Было уже шесть часов, когда он зажег свет, так и не сомкнув глаз ни на минуту. Три трепетных часа ворочался он без сна на своей койке. Во рту у него пересохло. Он встал, проглотил три таблетки, которые дала ему в дорогу Элизабет, и испуганно подумал, что сейчас начнется нервный приступ. Этого не было с ним с той самой ночи в проливе Ломбок… Не в силах больше оставаться в каюте, боясь, что не сможет совладать с собой, он отправился в кают-компанию, но тут же понял, что не в состоянии встречаться со своими офицерами. Лучше сойти на берег. Он подумал о Маргрэт, — интересно, что она делает? «Пригласите меня в другой раз, — сказала она на приеме, — вы же мой самый любимый командир британского флота».
Скоро он уже не будет командиром, вспомнил Шэдде и отогнал от себя эту мысль, решив больше не думать об этом. Он немедленно отправится на берег и позвонит Маргрэт. Если она занята, он проведет вечер один. Так или иначе, но он должен развеяться. К чему хандрить наедине с самим собой в каюте?
Шэдде позвонил вестовому и велел подать шлюпку через десять минут. Затем он переоделся в темный костюм, набил портсигар сигаретами и пересчитал деньги в бумажнике. На палубе вахтенный офицер Уэдди помог ему спуститься в шлюпку. Баковый отвалил, и они направились по внутренней гавани в Нюхэвн.
Из первого попавшегося автомата Шэдде позвонил в посольство. Дежурный дал ему номер телефона квартиры Маргрэт.

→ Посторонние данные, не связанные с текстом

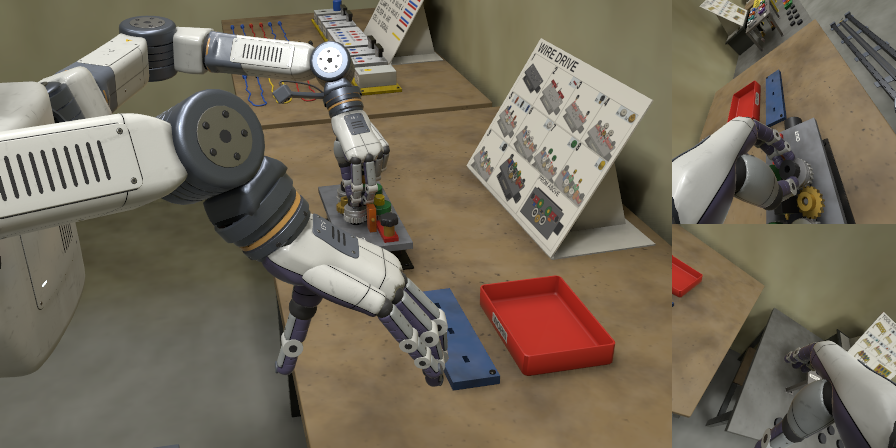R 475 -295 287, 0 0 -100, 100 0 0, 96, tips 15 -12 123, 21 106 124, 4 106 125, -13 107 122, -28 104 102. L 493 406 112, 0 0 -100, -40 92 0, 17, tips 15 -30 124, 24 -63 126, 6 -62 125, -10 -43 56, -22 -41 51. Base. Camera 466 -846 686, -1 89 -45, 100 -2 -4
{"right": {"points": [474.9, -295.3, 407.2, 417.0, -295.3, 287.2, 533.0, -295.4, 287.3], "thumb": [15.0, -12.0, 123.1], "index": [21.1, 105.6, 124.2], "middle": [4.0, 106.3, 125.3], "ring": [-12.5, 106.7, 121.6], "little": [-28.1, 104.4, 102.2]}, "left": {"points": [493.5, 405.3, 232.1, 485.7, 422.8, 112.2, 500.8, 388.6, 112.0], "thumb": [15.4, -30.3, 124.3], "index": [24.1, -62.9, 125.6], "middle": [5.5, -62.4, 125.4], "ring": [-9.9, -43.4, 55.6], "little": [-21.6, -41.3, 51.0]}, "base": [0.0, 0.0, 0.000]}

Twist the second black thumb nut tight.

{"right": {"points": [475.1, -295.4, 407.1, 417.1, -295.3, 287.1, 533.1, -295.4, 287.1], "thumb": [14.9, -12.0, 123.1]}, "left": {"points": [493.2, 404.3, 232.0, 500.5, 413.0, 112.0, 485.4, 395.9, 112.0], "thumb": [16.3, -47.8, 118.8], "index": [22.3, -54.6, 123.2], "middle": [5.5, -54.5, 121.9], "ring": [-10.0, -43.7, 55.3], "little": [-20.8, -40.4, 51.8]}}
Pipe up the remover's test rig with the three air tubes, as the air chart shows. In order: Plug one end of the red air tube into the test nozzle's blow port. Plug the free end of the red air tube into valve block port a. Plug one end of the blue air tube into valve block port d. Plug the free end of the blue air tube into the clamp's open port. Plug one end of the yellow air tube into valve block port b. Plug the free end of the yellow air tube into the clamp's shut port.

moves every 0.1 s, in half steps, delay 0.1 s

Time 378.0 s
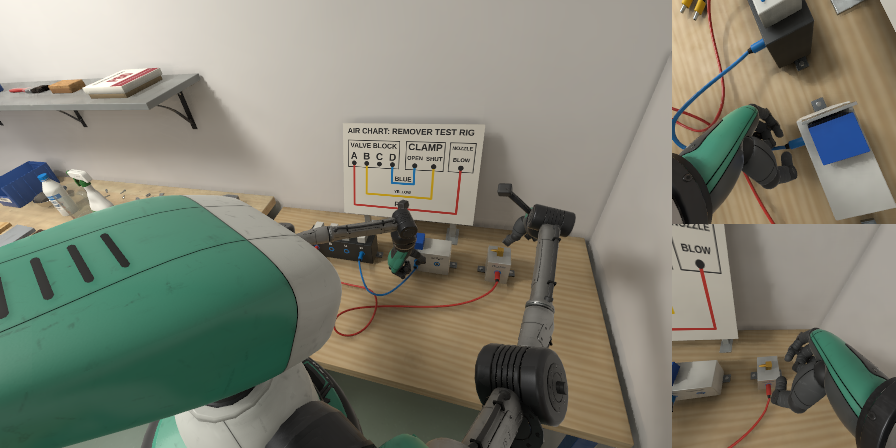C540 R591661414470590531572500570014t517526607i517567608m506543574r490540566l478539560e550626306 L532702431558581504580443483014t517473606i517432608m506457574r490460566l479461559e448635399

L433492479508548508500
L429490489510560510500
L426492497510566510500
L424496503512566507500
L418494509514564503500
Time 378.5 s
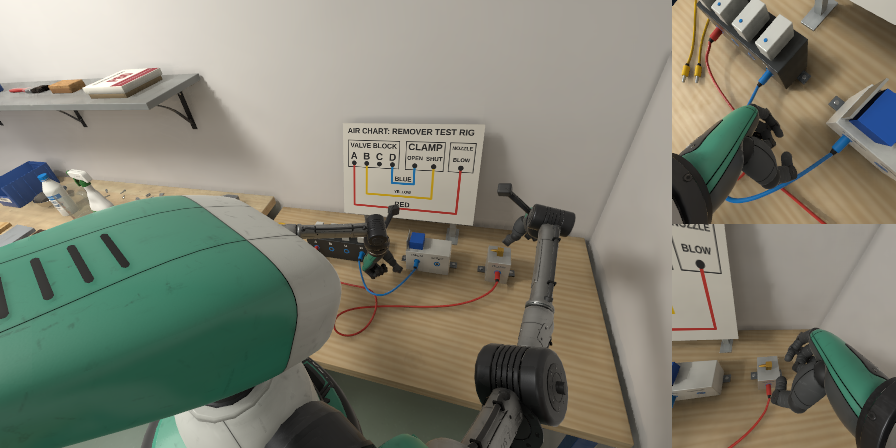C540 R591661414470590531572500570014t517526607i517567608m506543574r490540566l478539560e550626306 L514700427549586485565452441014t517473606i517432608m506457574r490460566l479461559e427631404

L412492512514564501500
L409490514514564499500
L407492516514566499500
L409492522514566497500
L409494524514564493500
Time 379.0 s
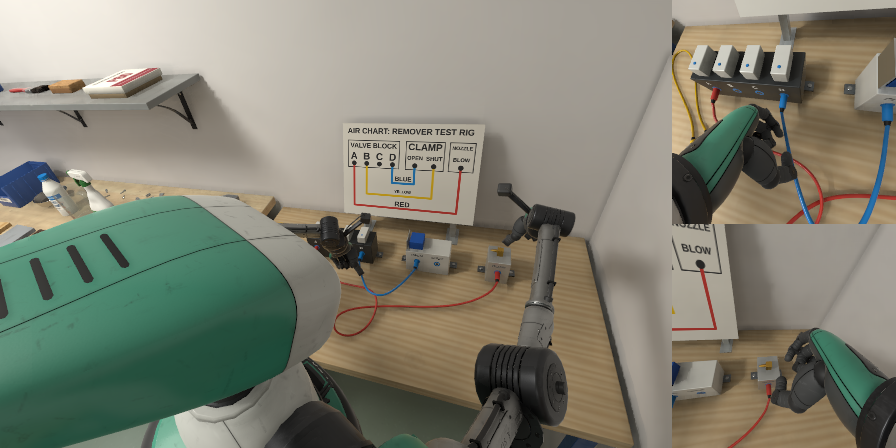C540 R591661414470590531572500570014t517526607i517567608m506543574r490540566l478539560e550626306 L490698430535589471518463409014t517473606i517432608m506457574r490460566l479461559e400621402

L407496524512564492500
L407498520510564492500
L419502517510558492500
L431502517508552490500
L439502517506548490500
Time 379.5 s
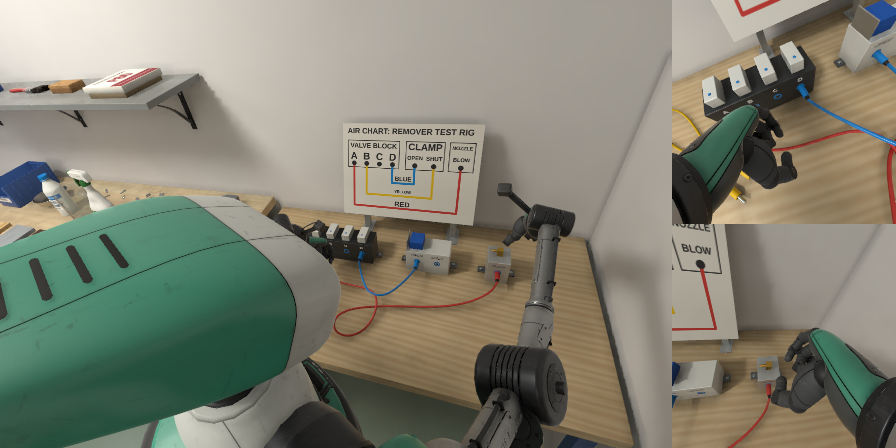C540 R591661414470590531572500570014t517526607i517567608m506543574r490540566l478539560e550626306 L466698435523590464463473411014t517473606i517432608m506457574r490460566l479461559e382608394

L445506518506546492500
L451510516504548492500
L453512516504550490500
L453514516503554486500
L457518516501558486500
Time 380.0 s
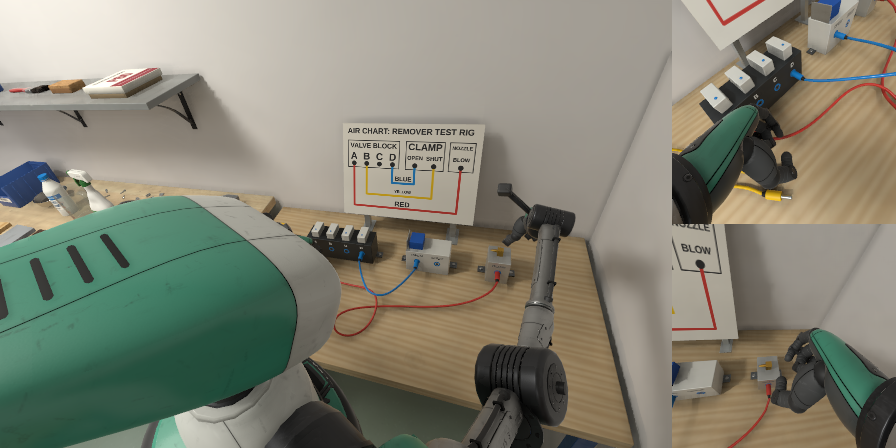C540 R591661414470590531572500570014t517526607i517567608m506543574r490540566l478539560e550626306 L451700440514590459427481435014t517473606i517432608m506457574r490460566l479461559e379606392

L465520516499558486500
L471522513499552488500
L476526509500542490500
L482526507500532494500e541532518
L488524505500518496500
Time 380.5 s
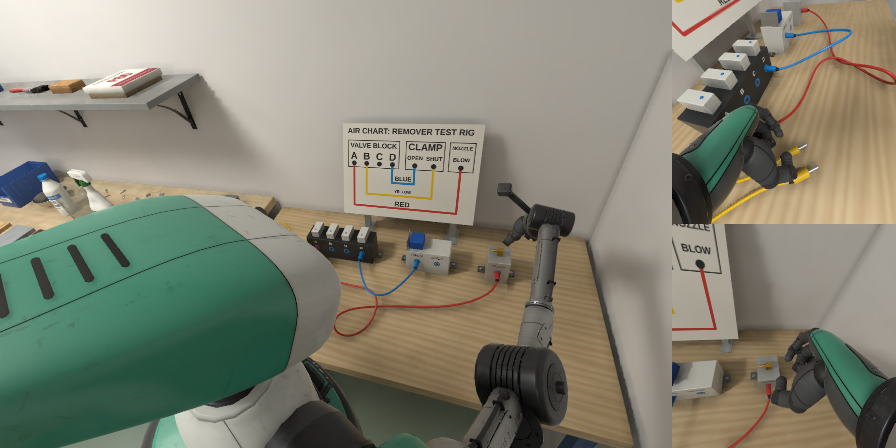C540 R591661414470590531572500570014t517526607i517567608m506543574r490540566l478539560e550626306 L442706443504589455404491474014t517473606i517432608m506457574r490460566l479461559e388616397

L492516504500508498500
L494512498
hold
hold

Она обрадовалась, услышав его голос. Нет, она свободна сегодня. Да, она с удовольствием поужинает с ним.
— Где? — спросил он.
— В «Павильоне» на Лангелина. Очень хороший ресторан, и я люблю глядеть на бухту и корабли.
— Я тоже, — согласился Шэдде. — Где и когда мы встретимся?
— А который час?
Они свернули в сторону Гроннингена и поехали по направлению к Остербогаде. Сперва ему казалось странным и непривычным ехать по правой стороне, но вскоре он к этому привык. Начинало смеркаться. Улицы были уже ярко освещены и многолюдны, несмотря на холодный ветер с моря.

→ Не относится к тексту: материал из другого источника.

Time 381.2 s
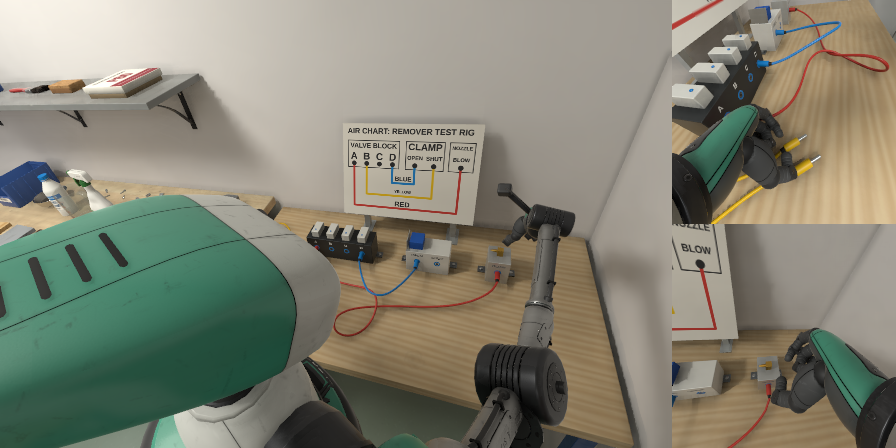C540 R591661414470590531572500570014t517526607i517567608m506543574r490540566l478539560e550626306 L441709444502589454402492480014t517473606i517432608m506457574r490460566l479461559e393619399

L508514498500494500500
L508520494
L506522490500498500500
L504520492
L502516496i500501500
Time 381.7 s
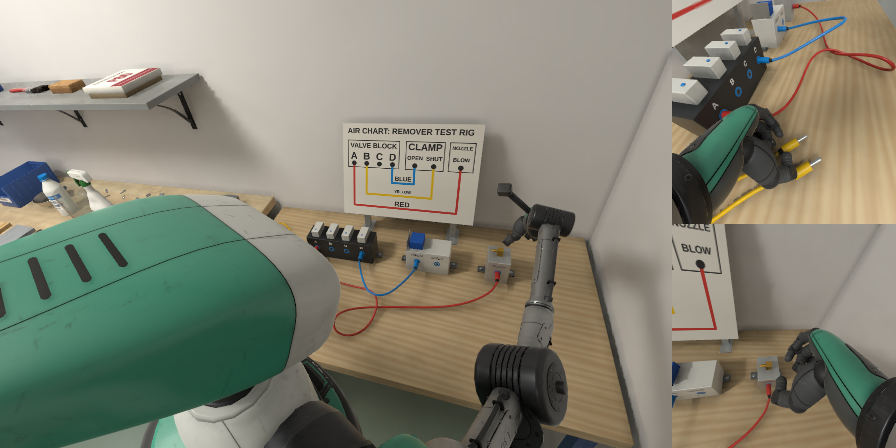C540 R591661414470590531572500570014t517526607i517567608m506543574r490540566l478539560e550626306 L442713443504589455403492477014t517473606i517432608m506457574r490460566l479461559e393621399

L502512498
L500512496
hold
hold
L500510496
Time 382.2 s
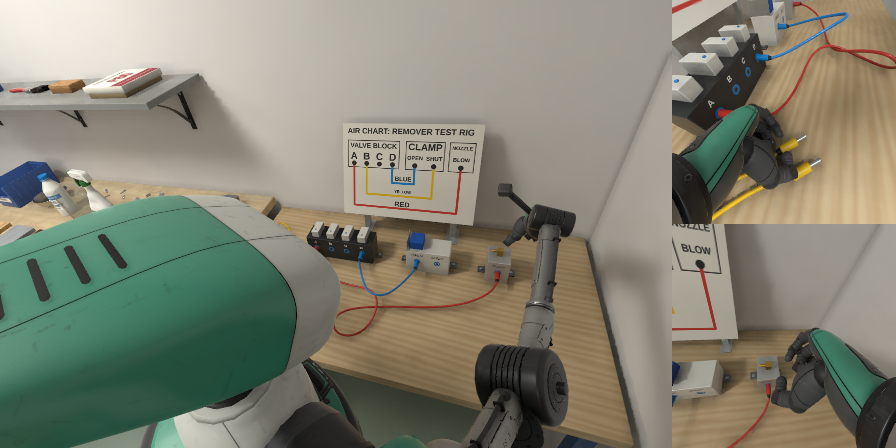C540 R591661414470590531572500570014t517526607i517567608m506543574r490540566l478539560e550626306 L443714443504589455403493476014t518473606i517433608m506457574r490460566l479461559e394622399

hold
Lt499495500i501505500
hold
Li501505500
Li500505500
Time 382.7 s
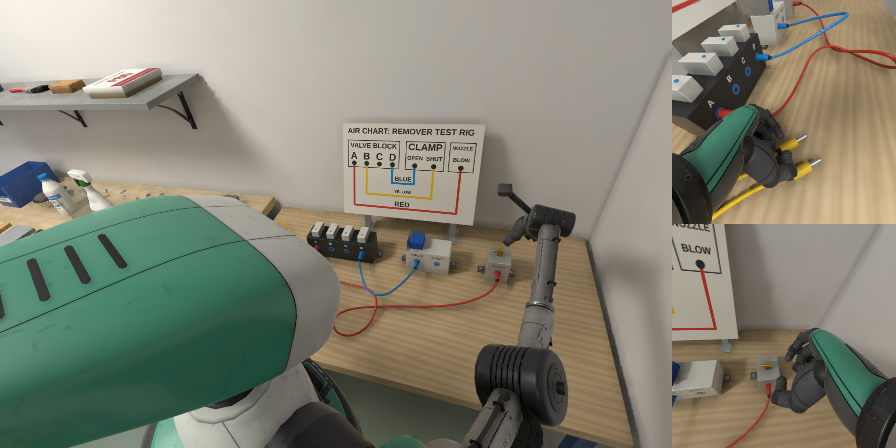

Ощущение радостного возбуждения не оставляло его, и, управляя машиной, он непринужденно болтал о Маргрэт. Велосипедист пересек дорогу, и Шэдде пришлось резко затормозить. Он буркнул: «Будь ты проклят!» — и рассмеялся.
— Будьте внимательны, — встревоженно заметила Маргрэт. — Можете попасть в неприятное положение, если зацепите велосипедиста.

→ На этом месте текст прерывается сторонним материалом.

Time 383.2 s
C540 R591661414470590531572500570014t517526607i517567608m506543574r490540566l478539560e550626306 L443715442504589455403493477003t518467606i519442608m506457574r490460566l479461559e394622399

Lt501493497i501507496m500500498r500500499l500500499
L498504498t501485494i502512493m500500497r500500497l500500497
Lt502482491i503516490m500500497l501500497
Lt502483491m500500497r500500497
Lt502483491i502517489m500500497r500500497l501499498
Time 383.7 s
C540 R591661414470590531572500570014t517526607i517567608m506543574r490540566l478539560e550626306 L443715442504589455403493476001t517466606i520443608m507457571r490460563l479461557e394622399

— Эго будет незабываемый день, мадам, — сказал он и запел. Он начал слишком низко, но пел недурно.
Он умолк.
— Уф, дыхания не хватает.
— Продолжайте, продолжайте, — рассмеялась она. — Мне нравится, как вы поете.
Они подъехали к оживленному перекрестку в Трианглене, в он принялся сворачивать влево.
— Нет, нет! — закричала она. — Держите вправо!
Он мгновенно развернул машину вправо, но поздно. Заскрипели тормоза, раздался гулкий удар — кто-то наехал на них сзади.
Шэдде немедленно остановил машину. Владелец наскочившего на них автомобиля уже был на мостовой, маленький, злобный, разъяренный человечек.